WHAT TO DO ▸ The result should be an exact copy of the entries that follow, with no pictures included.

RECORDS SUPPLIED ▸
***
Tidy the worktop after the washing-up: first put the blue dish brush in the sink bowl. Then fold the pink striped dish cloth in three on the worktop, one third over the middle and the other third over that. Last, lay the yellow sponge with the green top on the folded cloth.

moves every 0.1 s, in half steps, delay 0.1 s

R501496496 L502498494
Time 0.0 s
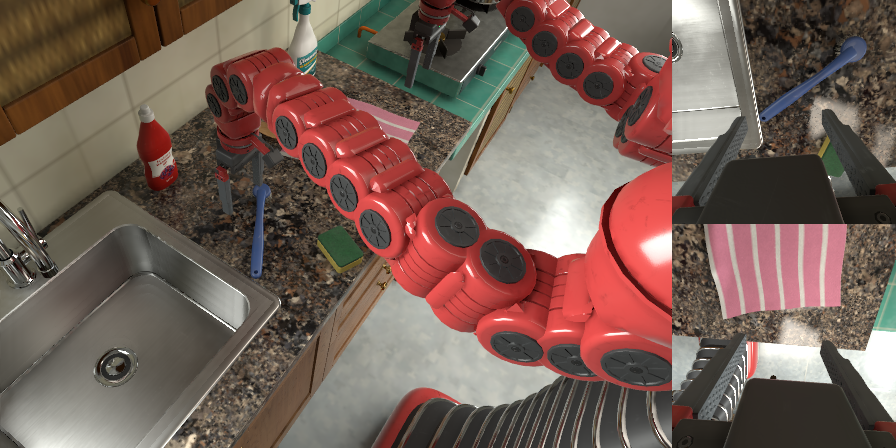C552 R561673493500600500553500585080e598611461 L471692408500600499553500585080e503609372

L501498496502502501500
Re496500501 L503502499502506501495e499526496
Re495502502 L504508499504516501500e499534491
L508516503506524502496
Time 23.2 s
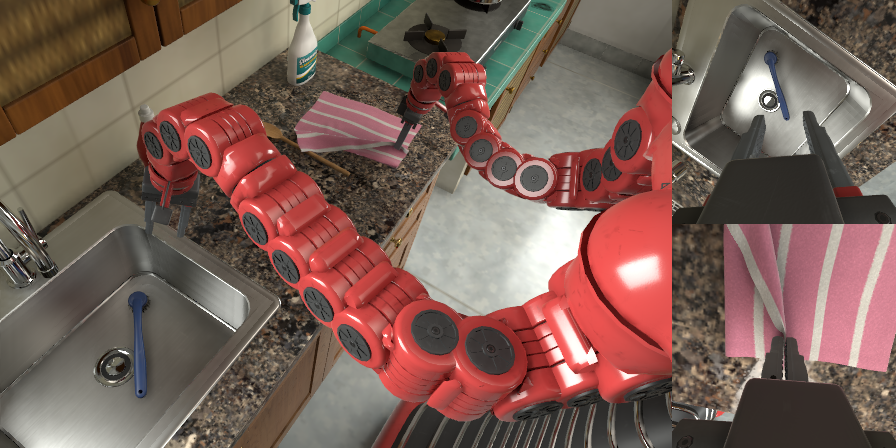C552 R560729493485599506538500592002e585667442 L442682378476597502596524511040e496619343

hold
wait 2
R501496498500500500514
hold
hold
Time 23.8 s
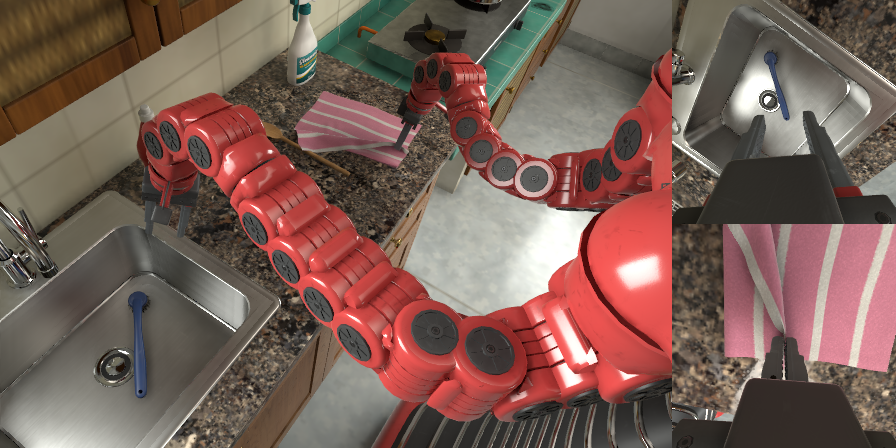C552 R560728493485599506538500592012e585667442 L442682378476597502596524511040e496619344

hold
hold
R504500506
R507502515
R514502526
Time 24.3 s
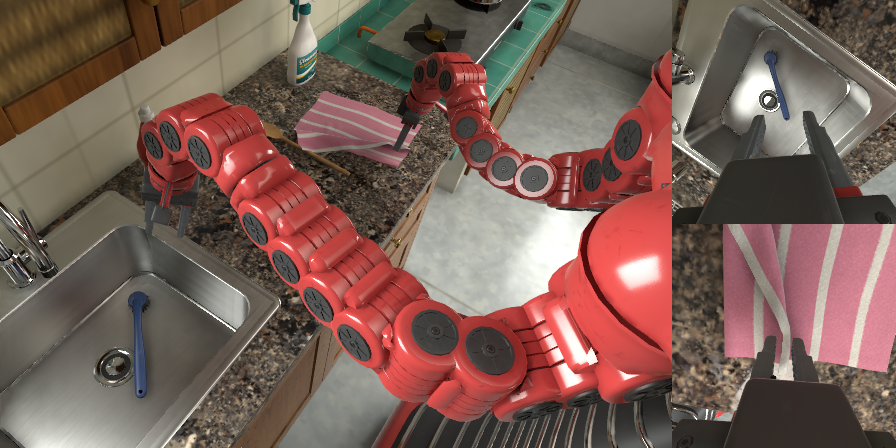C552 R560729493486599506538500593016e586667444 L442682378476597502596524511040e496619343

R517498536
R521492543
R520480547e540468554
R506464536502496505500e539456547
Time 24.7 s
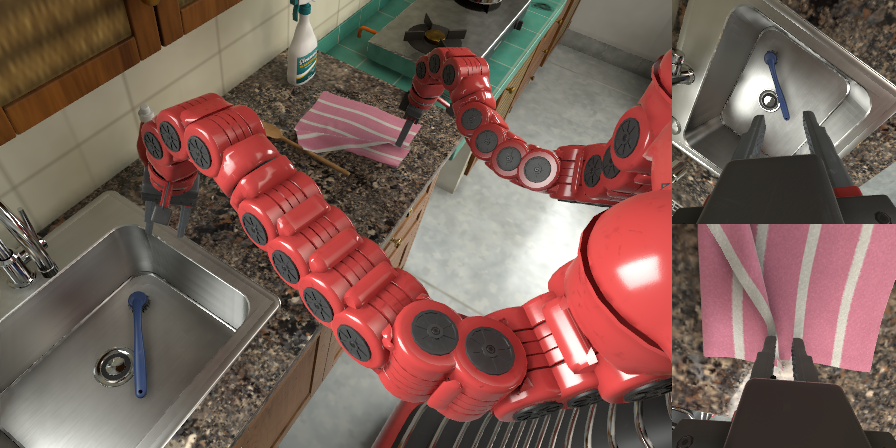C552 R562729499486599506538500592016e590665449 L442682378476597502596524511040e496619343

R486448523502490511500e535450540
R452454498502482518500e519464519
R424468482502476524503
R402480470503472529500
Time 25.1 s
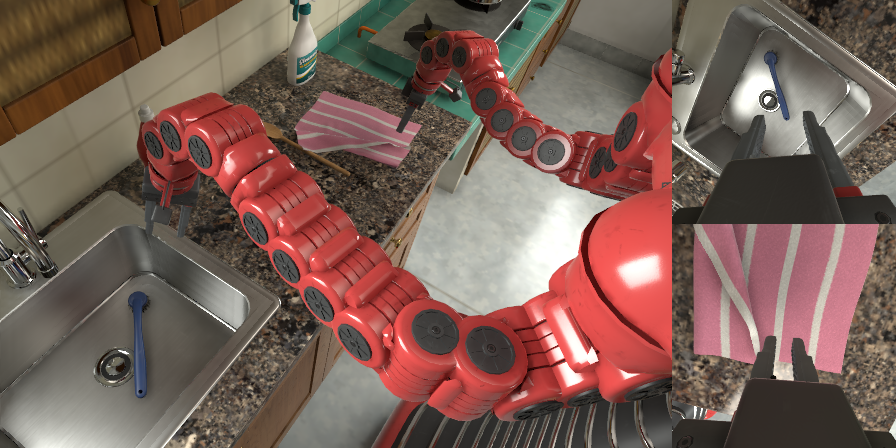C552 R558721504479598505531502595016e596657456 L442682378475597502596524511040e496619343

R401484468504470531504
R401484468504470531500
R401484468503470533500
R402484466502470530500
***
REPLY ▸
Tidy the worktop after the washing-up: first put the blue dish brush in the sink bowl. Then fold the pink striped dish cloth in three on the worktop, one third over the middle and the other third over that. Last, lay the yellow sponge with the green top on the folded cloth.

moves every 0.1 s, in half steps, delay 0.1 s

R501496496 L502498494
Time 0.0 s
C552 R561673493500600500553500585080e598611461 L471692408500600499553500585080e503609372

L501498496502502501500
Re496500501 L503502499502506501495e499526496
Re495502502 L504508499504516501500e499534491
L508516503506524502496
Time 23.2 s
C552 R560729493485599506538500592002e585667442 L442682378476597502596524511040e496619343

hold
wait 2
R501496498500500500514
hold
hold
Time 23.8 s
C552 R560728493485599506538500592012e585667442 L442682378476597502596524511040e496619344

hold
hold
R504500506
R507502515
R514502526
Time 24.3 s
C552 R560729493486599506538500593016e586667444 L442682378476597502596524511040e496619343

R517498536
R521492543
R520480547e540468554
R506464536502496505500e539456547
Time 24.7 s
C552 R562729499486599506538500592016e590665449 L442682378476597502596524511040e496619343

R486448523502490511500e535450540
R452454498502482518500e519464519
R424468482502476524503
R402480470503472529500
Time 25.1 s
C552 R558721504479598505531502595016e596657456 L442682378475597502596524511040e496619343

R401484468504470531504
R401484468504470531500
R401484468503470533500
R402484466502470530500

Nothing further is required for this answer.